What of the contentious issue of mothers-in-law? Men know that if not handled properly, they can break up marriages. But this case involving Themba and Fiona was a bit unorthodox. When Themba’s father-in-law died, he incredulously suggested that Sally’s mother move in with them. While Themba seemed to get along with the old girl, he was not getting along that well with Fiona. So whenever they had a squabble, Mamazala took Themba’s side. So, at last, Fiona walked out saying that since the two where such an item, she might as well leave them to it.
Another interesting case involves what is familiar territory for traditionalists and those married to them. It was that of a man who wanted a son but his wife gave him twin girls, and another girl, and another until they ended up with 11 daughters and not one son. After the eleventh he gave up, and ran off with a woman half his age which is quite typical. He couldn’t win though – his new wife refused to have any kids at all! Serves him right, the Neanderthal.

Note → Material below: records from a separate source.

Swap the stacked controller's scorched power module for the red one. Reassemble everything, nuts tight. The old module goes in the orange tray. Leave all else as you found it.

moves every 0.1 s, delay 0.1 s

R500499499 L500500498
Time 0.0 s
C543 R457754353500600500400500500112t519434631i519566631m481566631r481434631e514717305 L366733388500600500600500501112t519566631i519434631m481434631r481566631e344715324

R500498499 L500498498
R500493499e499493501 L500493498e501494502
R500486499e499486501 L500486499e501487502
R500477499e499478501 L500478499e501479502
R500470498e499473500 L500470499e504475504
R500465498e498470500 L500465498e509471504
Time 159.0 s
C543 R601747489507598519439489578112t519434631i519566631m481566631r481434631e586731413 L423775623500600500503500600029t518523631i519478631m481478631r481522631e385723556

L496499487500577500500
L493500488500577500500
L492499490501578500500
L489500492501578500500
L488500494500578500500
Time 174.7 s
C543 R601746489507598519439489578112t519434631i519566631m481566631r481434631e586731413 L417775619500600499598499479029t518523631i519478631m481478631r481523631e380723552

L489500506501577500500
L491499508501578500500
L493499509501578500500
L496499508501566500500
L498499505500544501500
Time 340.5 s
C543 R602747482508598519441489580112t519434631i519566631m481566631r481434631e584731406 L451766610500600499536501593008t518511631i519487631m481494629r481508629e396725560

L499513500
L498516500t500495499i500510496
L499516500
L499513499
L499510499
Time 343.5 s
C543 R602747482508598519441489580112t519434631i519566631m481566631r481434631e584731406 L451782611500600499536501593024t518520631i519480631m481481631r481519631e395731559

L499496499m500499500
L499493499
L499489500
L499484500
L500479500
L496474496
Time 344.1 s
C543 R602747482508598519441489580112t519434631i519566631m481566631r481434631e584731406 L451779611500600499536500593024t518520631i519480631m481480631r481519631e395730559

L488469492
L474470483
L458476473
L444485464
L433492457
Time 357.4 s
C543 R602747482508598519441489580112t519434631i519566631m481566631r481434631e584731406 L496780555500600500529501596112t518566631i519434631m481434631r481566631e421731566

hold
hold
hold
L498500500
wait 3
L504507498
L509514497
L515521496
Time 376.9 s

Those with pets will identify with this one of a mechanic who lost his wife because of the dog. Everyday he came from work, took a shower, got changed into casual clothes and took the dog for a long walk. Sometimes he was away for hours, which was alright until his wife glanced at him as he was undressing for bed. He was wearing a bit of lipstick – on his navel! She didn’t think it was a lick from the dog.
The following case that really takes the cup involves a young couple who divorced because of an acute case of ‘while you were up’. They would be sitting in front of the TV, both dreadfully hanging out for a cup of coffee, but both hoping that the other one would make it. As soon as the bottom left the chair, the other would say, “While you’re up, could you make me a cup of tea?”
So, not being the one to get up became a serious contest of wills. Eventually, this led to chronic bladder problems because both held back with such determination. I was the consulting medical specialist who recommended a divorce!
So for all these people was divorce the easy way out? Definitely not! It is about being the right one. Deep inside the love might have been there but through the years, strife is allowed to drive a wedge. Ultimately, something as silly or significant is stirred up culminating in the parting of ways. If you ask me, it sounds rather selfish.
My take is that if you divorce because you can’t stand your partner, then you were never meant for each other in the first place. However, the reality is that we will never be like-minded because God tuned us differently. The idea is to get together in order to complement each other. Understand that in a relationship, it’s not always about being right. It’s about keeping strife out of your life.